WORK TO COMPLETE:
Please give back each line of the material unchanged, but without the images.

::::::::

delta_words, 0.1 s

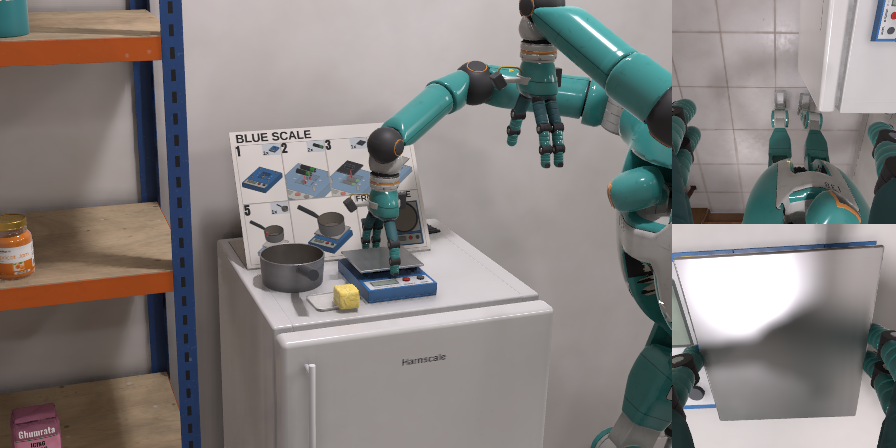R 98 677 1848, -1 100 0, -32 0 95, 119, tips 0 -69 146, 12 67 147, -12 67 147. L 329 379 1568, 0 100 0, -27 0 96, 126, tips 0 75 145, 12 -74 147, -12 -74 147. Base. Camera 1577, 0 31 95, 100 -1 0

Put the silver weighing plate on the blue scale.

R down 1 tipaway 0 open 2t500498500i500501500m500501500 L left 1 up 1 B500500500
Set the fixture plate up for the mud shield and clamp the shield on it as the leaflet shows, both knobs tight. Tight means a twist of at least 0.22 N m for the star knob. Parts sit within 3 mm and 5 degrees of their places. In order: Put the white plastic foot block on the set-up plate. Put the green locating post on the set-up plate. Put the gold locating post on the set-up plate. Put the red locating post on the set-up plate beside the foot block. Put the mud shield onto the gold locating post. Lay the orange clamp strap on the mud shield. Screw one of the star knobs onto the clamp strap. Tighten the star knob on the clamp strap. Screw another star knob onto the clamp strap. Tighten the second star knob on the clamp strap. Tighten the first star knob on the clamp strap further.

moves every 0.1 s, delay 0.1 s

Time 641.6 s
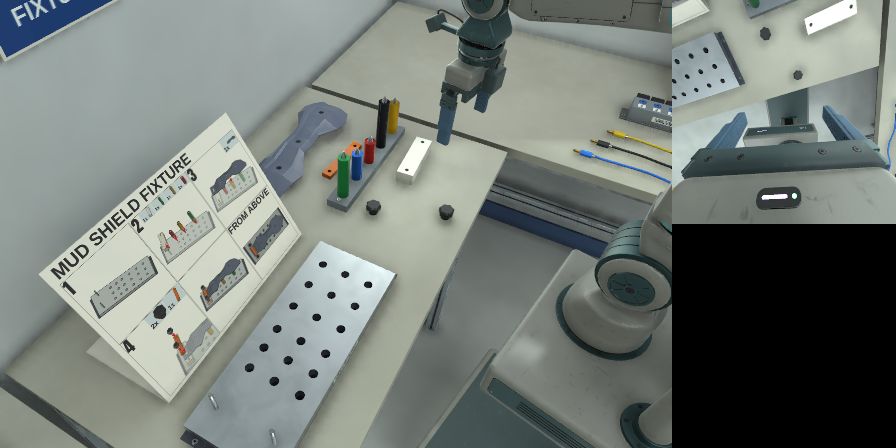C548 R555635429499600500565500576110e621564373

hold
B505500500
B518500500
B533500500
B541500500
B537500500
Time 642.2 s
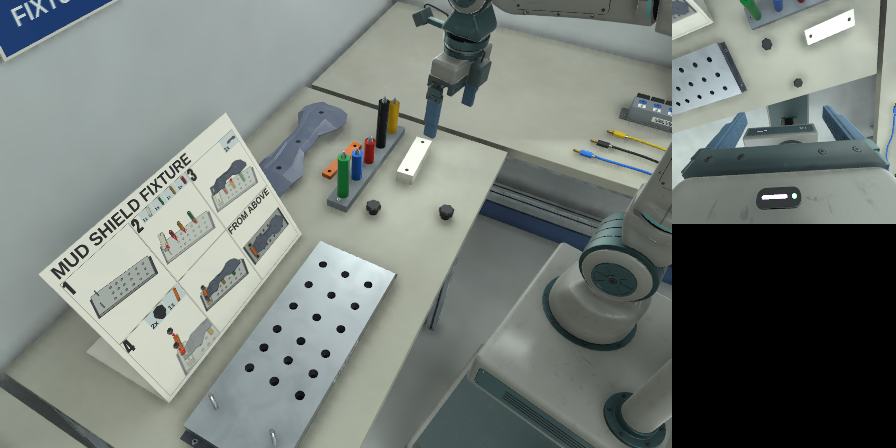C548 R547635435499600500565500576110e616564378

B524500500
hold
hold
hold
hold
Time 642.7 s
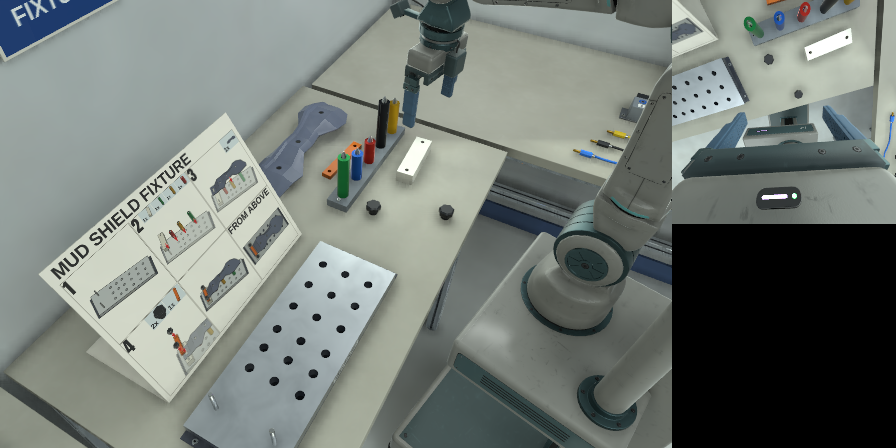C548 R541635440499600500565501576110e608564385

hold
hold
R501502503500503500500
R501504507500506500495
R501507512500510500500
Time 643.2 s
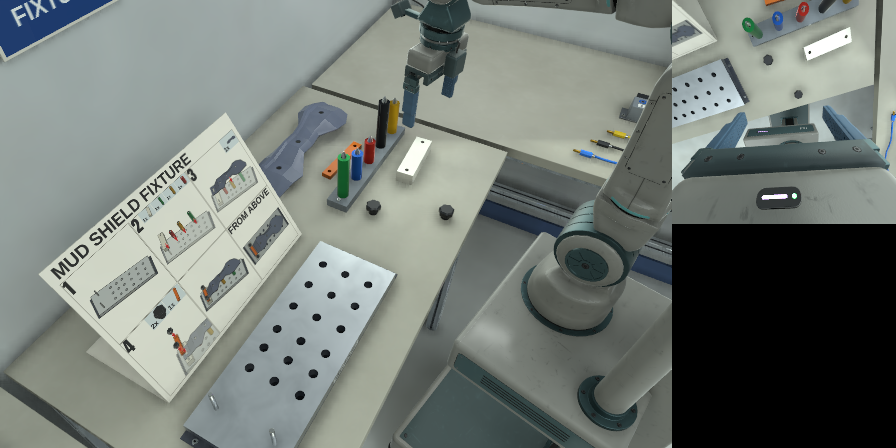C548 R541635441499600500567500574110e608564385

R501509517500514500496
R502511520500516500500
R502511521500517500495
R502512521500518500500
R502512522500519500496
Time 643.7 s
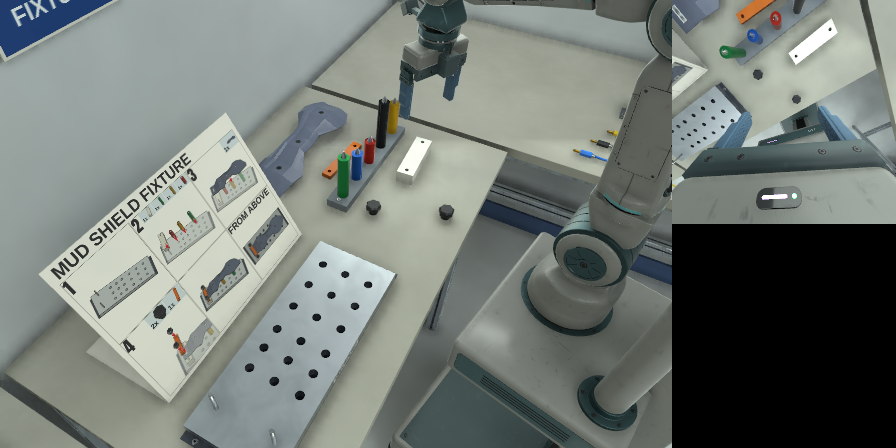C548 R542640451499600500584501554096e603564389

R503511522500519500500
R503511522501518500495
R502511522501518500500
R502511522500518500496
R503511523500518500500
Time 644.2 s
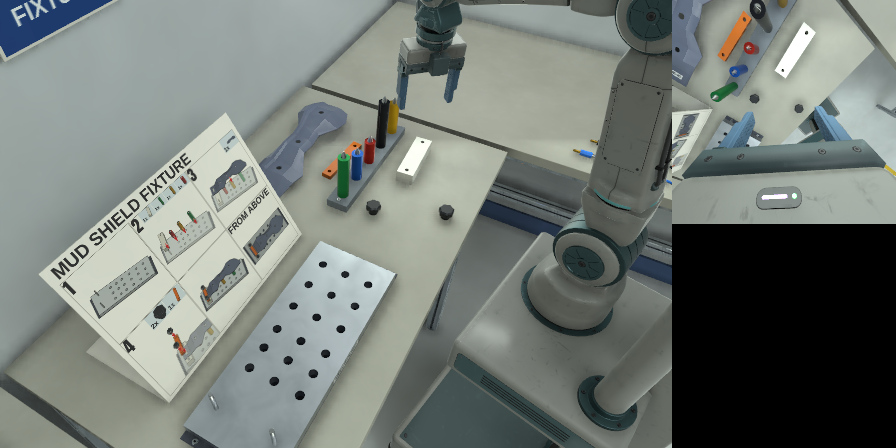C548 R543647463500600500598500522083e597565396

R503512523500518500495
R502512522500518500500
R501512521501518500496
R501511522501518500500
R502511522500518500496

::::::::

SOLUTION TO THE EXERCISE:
delta_words, 0.1 s

R 98 677 1848, -1 100 0, -32 0 95, 119, tips 0 -69 146, 12 67 147, -12 67 147. L 329 379 1568, 0 100 0, -27 0 96, 126, tips 0 75 145, 12 -74 147, -12 -74 147. Base. Camera 1577, 0 31 95, 100 -1 0

Put the silver weighing plate on the blue scale.

R down 1 tipaway 0 open 2t500498500i500501500m500501500 L left 1 up 1 B500500500
Set the fixture plate up for the mud shield and clamp the shield on it as the leaflet shows, both knobs tight. Tight means a twist of at least 0.22 N m for the star knob. Parts sit within 3 mm and 5 degrees of their places. In order: Put the white plastic foot block on the set-up plate. Put the green locating post on the set-up plate. Put the gold locating post on the set-up plate. Put the red locating post on the set-up plate beside the foot block. Put the mud shield onto the gold locating post. Lay the orange clamp strap on the mud shield. Screw one of the star knobs onto the clamp strap. Tighten the star knob on the clamp strap. Screw another star knob onto the clamp strap. Tighten the second star knob on the clamp strap. Tighten the first star knob on the clamp strap further.

moves every 0.1 s, delay 0.1 s

Time 641.6 s
C548 R555635429499600500565500576110e621564373

hold
B505500500
B518500500
B533500500
B541500500
B537500500
Time 642.2 s
C548 R547635435499600500565500576110e616564378

B524500500
hold
hold
hold
hold
Time 642.7 s
C548 R541635440499600500565501576110e608564385

hold
hold
R501502503500503500500
R501504507500506500495
R501507512500510500500
Time 643.2 s
C548 R541635441499600500567500574110e608564385

R501509517500514500496
R502511520500516500500
R502511521500517500495
R502512521500518500500
R502512522500519500496
Time 643.7 s
C548 R542640451499600500584501554096e603564389

R503511522500519500500
R503511522501518500495
R502511522501518500500
R502511522500518500496
R503511523500518500500
Time 644.2 s
C548 R543647463500600500598500522083e597565396

R503512523500518500495
R502512522500518500500
R501512521501518500496
R501511522501518500500
R502511522500518500496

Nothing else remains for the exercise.